Однако — и это самое интересное — жена торговца утверждала, что эта же самая машина до этого некоторое время стояла чуть дальше по улице, в тени. Она видела и машину, и то, что человек, приехавший на ней, совершал, выйдя из салона, не совсем понятные манипуляции.

— Она считает, что он мазал грязью номерные знаки, — объяснила мисс Сандерсон. — А поскольку их лоток с месяц назад обворовали, она к нему приглядывалась. Сейчас она говорит, что он сел за руль, как только Флоренс показалась на улице. Тогда он сразу поехал очень быстро, а потом резко затормозил возле нее, как будто только что увидел. Но итальянку все-таки заинтересовали эти номера. Она даже вышла из палатки, чтобы посмотреть. Задние номера она увидела, но прочесть не смогла.
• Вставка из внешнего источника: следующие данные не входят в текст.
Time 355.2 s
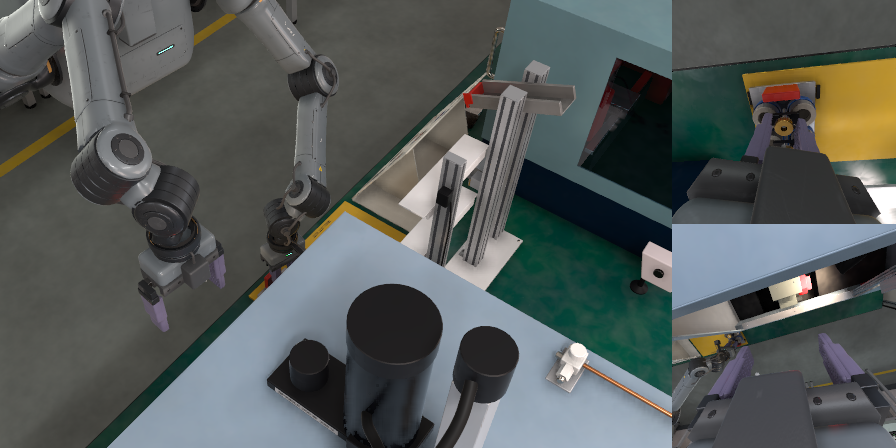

Они были замазаны.

Визит Лили Сандерсон разочаровал меня, по крайней мере, в одном. Я в упор спросила ее, знает ли она молодую женщину по имени Мэри Мартин, но она никак не отреагировала.

— Мэри Мартин, — перепросила она, задумавшись. — Нет, не могу сказать, что о такой слышала.

— Думаю, она была знакома с Флоренс Гюнтер. А если не с ней, то наверняка с кем-нибудь из вашего дома.

— Если хотите, могу узнать. Я в этом пансионе живу только с прошлой осени, большинство жильцов тоже новые. Знаете, как это бывает. Вначале все хорошо. Потом владелица ловит вас за стиркой или джентльмен приходит в гости чаще одного раза в неделю. Да, я вспомнила. Я могу вам рассказать о мужчине, которые приходил к Флоренс Гюнтер. Его видела Кларисса.

— Кларисса?

— Да, негритянка из нашего дома. Угрюмая такая. Я ей недавно подарила платье, и она разговорилась. Мужчина был худой, довольно высокий. Она считает, что лет пятидесяти. И в костюме для спорта, с тростью. В нашем доме это кое-что!